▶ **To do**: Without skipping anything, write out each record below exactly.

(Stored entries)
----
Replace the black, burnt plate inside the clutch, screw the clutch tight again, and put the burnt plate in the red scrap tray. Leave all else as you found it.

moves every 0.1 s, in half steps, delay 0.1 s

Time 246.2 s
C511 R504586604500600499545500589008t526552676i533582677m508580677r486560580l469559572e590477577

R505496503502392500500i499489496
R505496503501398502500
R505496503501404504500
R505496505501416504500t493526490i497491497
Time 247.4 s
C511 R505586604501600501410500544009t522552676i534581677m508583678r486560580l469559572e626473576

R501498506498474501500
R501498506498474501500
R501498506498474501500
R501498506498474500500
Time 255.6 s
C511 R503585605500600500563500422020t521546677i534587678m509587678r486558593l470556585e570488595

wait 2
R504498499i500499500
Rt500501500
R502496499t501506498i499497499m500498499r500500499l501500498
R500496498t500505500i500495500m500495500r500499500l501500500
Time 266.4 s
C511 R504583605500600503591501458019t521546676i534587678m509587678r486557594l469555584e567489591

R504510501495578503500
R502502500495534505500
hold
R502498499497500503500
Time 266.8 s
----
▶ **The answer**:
Replace the black, burnt plate inside the clutch, screw the clutch tight again, and put the burnt plate in the red scrap tray. Leave all else as you found it.

moves every 0.1 s, in half steps, delay 0.1 s

Time 246.2 s
C511 R504586604500600499545500589008t526552676i533582677m508580677r486560580l469559572e590477577

R505496503502392500500i499489496
R505496503501398502500
R505496503501404504500
R505496505501416504500t493526490i497491497
Time 247.4 s
C511 R505586604501600501410500544009t522552676i534581677m508583678r486560580l469559572e626473576

R501498506498474501500
R501498506498474501500
R501498506498474501500
R501498506498474500500
Time 255.6 s
C511 R503585605500600500563500422020t521546677i534587678m509587678r486558593l470556585e570488595

wait 2
R504498499i500499500
Rt500501500
R502496499t501506498i499497499m500498499r500500499l501500498
R500496498t500505500i500495500m500495500r500499500l501500500
Time 266.4 s
C511 R504583605500600503591501458019t521546676i534587678m509587678r486557594l469555584e567489591

R504510501495578503500
R502502500495534505500
hold
R502498499497500503500
Time 266.8 s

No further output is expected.